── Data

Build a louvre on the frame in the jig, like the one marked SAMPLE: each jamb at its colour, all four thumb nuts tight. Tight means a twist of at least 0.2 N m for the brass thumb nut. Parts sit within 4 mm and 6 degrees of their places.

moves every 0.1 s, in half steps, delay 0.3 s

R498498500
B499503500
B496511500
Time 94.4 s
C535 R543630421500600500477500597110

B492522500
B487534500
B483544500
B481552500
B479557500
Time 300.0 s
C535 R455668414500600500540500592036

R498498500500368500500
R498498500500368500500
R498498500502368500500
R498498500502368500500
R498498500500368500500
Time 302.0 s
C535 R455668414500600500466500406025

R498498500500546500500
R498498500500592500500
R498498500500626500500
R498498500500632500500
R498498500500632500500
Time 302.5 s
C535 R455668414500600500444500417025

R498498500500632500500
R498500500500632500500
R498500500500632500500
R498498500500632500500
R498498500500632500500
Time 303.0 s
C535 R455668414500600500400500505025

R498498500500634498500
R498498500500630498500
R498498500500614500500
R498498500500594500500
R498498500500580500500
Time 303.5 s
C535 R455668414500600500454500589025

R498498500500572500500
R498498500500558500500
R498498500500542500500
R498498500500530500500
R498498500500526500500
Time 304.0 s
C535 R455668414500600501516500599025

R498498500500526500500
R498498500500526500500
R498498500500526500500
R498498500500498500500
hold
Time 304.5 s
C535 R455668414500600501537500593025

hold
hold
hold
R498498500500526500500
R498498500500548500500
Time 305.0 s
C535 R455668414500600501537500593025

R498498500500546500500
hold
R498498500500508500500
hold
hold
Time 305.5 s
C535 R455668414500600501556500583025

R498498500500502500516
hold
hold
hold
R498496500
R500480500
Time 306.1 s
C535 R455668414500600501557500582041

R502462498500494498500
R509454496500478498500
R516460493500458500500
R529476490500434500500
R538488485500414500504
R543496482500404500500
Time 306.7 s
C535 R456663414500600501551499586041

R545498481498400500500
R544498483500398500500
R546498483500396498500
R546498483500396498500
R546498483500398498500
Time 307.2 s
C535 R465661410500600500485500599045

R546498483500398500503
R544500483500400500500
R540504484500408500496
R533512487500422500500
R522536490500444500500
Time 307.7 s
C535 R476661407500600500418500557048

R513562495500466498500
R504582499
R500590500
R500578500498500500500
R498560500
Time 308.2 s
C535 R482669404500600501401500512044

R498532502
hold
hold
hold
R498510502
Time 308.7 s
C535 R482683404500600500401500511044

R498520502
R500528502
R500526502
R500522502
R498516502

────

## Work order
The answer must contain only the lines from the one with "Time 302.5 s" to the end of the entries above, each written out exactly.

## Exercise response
Time 302.5 s
C535 R455668414500600500444500417025

R498498500500632500500
R498500500500632500500
R498500500500632500500
R498498500500632500500
R498498500500632500500
Time 303.0 s
C535 R455668414500600500400500505025

R498498500500634498500
R498498500500630498500
R498498500500614500500
R498498500500594500500
R498498500500580500500
Time 303.5 s
C535 R455668414500600500454500589025

R498498500500572500500
R498498500500558500500
R498498500500542500500
R498498500500530500500
R498498500500526500500
Time 304.0 s
C535 R455668414500600501516500599025

R498498500500526500500
R498498500500526500500
R498498500500526500500
R498498500500498500500
hold
Time 304.5 s
C535 R455668414500600501537500593025

hold
hold
hold
R498498500500526500500
R498498500500548500500
Time 305.0 s
C535 R455668414500600501537500593025

R498498500500546500500
hold
R498498500500508500500
hold
hold
Time 305.5 s
C535 R455668414500600501556500583025

R498498500500502500516
hold
hold
hold
R498496500
R500480500
Time 306.1 s
C535 R455668414500600501557500582041

R502462498500494498500
R509454496500478498500
R516460493500458500500
R529476490500434500500
R538488485500414500504
R543496482500404500500
Time 306.7 s
C535 R456663414500600501551499586041

R545498481498400500500
R544498483500398500500
R546498483500396498500
R546498483500396498500
R546498483500398498500
Time 307.2 s
C535 R465661410500600500485500599045

R546498483500398500503
R544500483500400500500
R540504484500408500496
R533512487500422500500
R522536490500444500500
Time 307.7 s
C535 R476661407500600500418500557048

R513562495500466498500
R504582499
R500590500
R500578500498500500500
R498560500
Time 308.2 s
C535 R482669404500600501401500512044

R498532502
hold
hold
hold
R498510502
Time 308.7 s
C535 R482683404500600500401500511044

R498520502
R500528502
R500526502
R500522502
R498516502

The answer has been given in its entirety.